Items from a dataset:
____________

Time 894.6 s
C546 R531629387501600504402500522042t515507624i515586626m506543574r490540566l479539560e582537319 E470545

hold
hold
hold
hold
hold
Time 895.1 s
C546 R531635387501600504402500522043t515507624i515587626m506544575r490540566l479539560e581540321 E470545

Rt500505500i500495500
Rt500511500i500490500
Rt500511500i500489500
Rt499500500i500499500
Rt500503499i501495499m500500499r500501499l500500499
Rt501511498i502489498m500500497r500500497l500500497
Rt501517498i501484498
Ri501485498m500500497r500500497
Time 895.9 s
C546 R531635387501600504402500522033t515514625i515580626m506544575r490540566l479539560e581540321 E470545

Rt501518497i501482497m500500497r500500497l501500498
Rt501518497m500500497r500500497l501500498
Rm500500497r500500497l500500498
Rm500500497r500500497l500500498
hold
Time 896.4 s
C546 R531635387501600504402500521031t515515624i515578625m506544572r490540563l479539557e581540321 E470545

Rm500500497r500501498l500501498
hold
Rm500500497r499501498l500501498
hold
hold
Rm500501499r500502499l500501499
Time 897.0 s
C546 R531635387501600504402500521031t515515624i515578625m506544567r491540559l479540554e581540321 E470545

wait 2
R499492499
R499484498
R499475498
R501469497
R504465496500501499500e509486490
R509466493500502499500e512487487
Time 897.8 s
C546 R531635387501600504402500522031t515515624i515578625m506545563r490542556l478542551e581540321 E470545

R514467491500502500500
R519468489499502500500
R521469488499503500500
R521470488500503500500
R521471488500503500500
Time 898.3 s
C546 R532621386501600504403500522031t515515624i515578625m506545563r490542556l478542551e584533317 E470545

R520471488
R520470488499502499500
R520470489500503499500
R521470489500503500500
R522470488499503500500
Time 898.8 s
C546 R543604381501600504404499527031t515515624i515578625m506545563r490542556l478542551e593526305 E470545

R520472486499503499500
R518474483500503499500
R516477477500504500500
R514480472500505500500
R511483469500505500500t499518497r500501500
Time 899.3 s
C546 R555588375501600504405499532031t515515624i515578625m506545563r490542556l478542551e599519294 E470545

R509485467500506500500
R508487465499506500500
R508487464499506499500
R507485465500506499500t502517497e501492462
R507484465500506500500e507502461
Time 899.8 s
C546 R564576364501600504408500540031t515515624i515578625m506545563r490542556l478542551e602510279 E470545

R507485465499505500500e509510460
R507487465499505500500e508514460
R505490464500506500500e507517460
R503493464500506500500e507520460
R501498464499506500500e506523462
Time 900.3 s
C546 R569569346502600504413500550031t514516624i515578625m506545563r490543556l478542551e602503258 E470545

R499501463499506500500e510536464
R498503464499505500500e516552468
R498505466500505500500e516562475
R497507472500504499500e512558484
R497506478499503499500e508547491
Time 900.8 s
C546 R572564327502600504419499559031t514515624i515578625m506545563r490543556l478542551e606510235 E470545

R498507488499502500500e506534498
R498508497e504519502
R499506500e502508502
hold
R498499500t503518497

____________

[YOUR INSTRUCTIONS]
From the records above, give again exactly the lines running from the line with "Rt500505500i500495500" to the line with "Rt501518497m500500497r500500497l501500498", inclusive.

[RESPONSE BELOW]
Rt500505500i500495500
Rt500511500i500490500
Rt500511500i500489500
Rt499500500i500499500
Rt500503499i501495499m500500499r500501499l500500499
Rt501511498i502489498m500500497r500500497l500500497
Rt501517498i501484498
Ri501485498m500500497r500500497
Time 895.9 s
C546 R531635387501600504402500522033t515514625i515580626m506544575r490540566l479539560e581540321 E470545

Rt501518497i501482497m500500497r500500497l501500498
Rt501518497m500500497r500500497l501500498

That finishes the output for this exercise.